Updated

Federal Reserve (search) Chairman Alan Greenspan (search) said Friday that a variety of factors from a weaker dollar to tougher budget discipline in Congress may finally start to restrain the explosive growth in the U.S. trade deficit.

Greenspan, however, cautioned that the global economy is essentially in uncharted waters given the unprecedented level of economic interaction between countries and thus any forecast of where the U.S. trade deficit (search) is headed could prove to be wrong.

"The dramatic advances over the past decade in virtually all measures of globalization have resulted in an international economic environment with little relevant historical precedent," Greenspan said in remarks prepared for a business conference in London. A text of his speech was released in Washington.

In November, Greenspan sent the dollar and U.S. stocks plunging when in a Berlin speech he expressed concern about the increasing amount of money that America is borrowing from abroad to finance its record trade deficits.

However, in Friday's speech he did not repeat that particular worry, saying instead that he believed that any adjustment in the trade deficit will be accomplished "without any significant consequences to aggregate economic activity."

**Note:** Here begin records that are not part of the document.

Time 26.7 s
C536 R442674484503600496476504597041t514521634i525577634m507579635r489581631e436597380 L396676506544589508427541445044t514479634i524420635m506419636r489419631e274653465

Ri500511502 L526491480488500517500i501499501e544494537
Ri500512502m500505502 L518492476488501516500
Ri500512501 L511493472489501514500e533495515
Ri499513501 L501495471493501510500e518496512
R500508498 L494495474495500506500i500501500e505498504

Through November, the U.S. trade deficit in goods and services was running at a record annual rate of $612 billion, far above the previous record deficit of $497 billion set in 2003.

To finance that trade deficit, the United States is dependent on the willingness of foreigners to continue loaning that amount of money by taking on new investments in dollar-denominated investments such as stocks and bonds.

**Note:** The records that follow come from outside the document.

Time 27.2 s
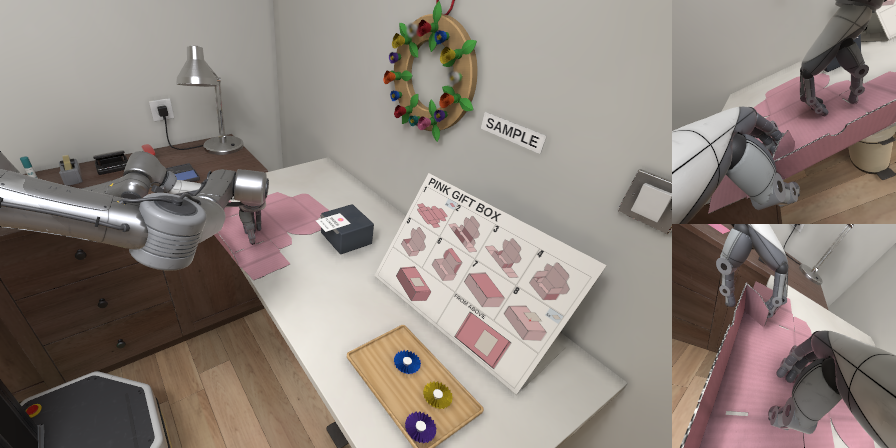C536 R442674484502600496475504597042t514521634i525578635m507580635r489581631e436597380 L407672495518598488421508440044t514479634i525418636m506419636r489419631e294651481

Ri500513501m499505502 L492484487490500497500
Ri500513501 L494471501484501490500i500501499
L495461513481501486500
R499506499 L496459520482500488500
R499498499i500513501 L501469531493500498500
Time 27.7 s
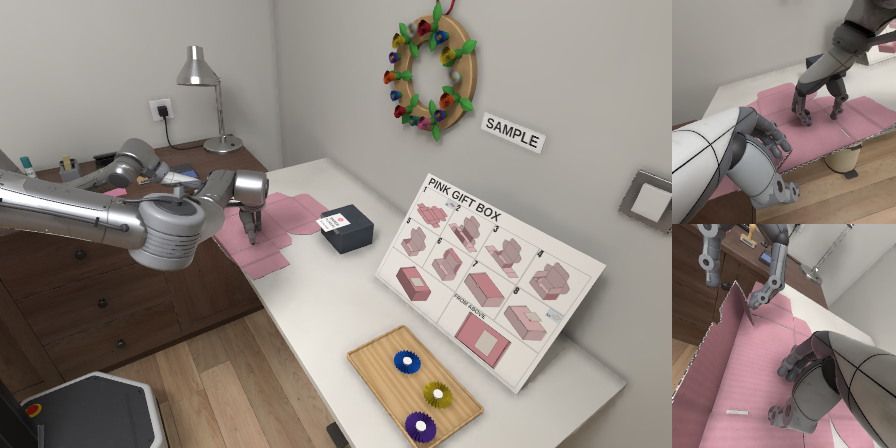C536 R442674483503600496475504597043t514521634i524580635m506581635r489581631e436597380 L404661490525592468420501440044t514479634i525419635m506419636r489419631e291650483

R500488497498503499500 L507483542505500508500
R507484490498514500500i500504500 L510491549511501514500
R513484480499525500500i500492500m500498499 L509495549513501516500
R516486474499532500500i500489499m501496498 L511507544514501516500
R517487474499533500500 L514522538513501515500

Some have worried that this soaring level of U.S. assets in foreign hands, in the context of a dollar that has been falling in value for three years, will at some point raise concerns among foreign investors and they will begin dumping their U.S. assets, causing stock prices to plunge and U.S. interest rates to soar.

Greenspan heightened those fears in his November speech when he said that at some point "diversification considerations will slow and possibly limit the desire of investors to add dollar claims to their portfolios."

In his Friday speech Greenspan instead focused on a number of developments that he said should help to restrain the growth in the trade deficit.

A weaker dollar, by making foreign goods more expensive to American consumers and U.S. exports cheaper for foreigners, should narrow the deficit.

Greenspan said one of the reasons that has not happened yet is that foreign companies have been willing to take a hit on their profit margins rather than raise prices in the U.S. market. But Greenspan said there were indications that foreign companies have reached a point where they are no longer willing to absorb the impact of the weaker dollar and will start boosting the price of their goods in the U.S. market.

Greenspan said there were also encouraging signs that Congress and the administration were getting serious about tackling the soaring federal budget deficit, which last year hit a record $412 billion. A rising budget deficit tends to boost the U.S. trade deficit by increasing the demand for goods, which increases imports, and lowering the national savings rate.

"The voice of fiscal restraint, barely audible a year ago, has at least partially regained volume. If actions are taken to reduce federal dissaving, pressures to borrow from abroad will presumably diminish," Greenspan said.